Capable of real-time AI serving with low latency and high throughput, thanks to its advanced architecture and efficient core operations.

Fine-Tuning

Highly efficient for full fine-tuning of large models due to its substantial VRAM and compute resources.

LoRA Efficiency

Efficient for LoRA fine-tuning, providing sufficient resources for parameter-efficient training methods.

Market Authority

Key Strengths

The GB200 NVL72 excels at handling large-scale AI and machine learning tasks, offering superior performance in model training and inference. Its advanced architecture and high memory bandwidth make it stand out for demanding computational workloads.

Limitations

Potential limitations include high power consumption and cooling requirements. Availability may be constrained by demand and production capacity. Users should ensure compatibility with existing infrastructure and consider the cost implications of deploying such high-performance hardware.

Also in the Lineup

GeForce RTX 4090 Founders Edition

NVIDIA

GeForce RTX 5080 Founders Edition

NVIDIA

GeForce RTX 5090 RTX 5090

NVIDIA

H100 NVL

Expert Insight

The GB200 represents a strategic leap in AI compute.

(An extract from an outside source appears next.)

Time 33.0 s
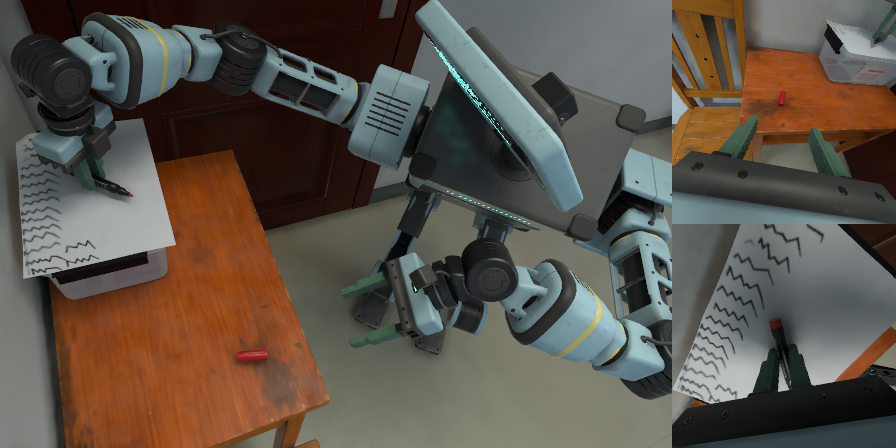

When comparing cloud providers, consider not just the hourly rate, but also the interconnect bandwidth (InfiniBand/NVLink) and regional availability which can significantly impact total cost of ownership for large-scale training.

Glossary Terms

FP32 TFLOPS

VRAM

TDP

Cores

Information updated daily. Cloud pricing subject to vendor availability.